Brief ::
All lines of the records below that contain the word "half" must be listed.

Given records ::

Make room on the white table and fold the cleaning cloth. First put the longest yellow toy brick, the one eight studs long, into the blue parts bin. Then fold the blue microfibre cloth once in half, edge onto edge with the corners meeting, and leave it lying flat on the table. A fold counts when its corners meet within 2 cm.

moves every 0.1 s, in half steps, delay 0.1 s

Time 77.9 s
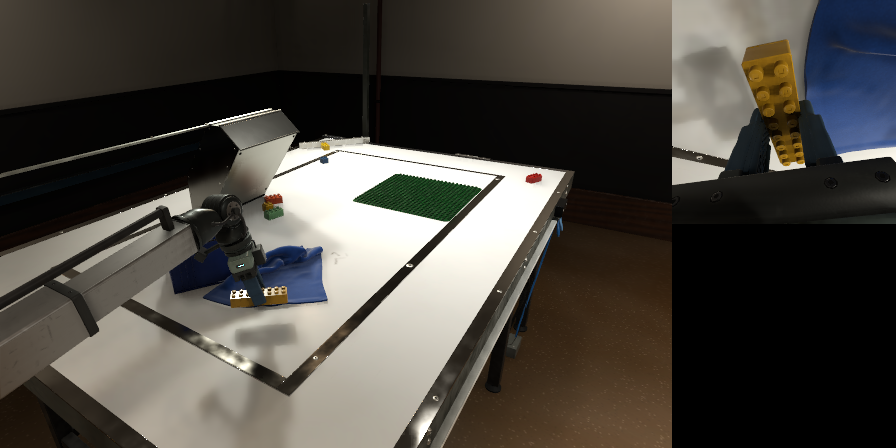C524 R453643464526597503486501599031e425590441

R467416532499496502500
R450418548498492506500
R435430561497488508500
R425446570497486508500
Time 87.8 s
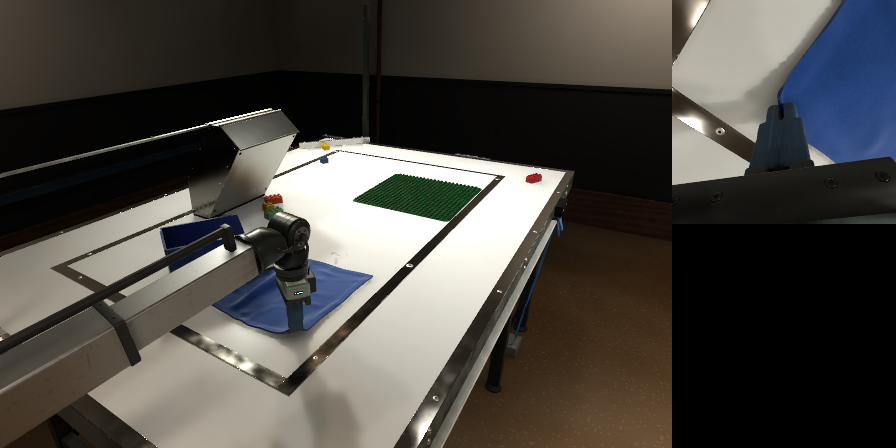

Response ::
Make room on the white table and fold the cleaning cloth. First put the longest yellow toy brick, the one eight studs long, into the blue parts bin. Then fold the blue microfibre cloth once in half, edge onto edge with the corners meeting, and leave it lying flat on the table. A fold counts when its corners meet within 2 cm.
moves every 0.1 s, in half steps, delay 0.1 s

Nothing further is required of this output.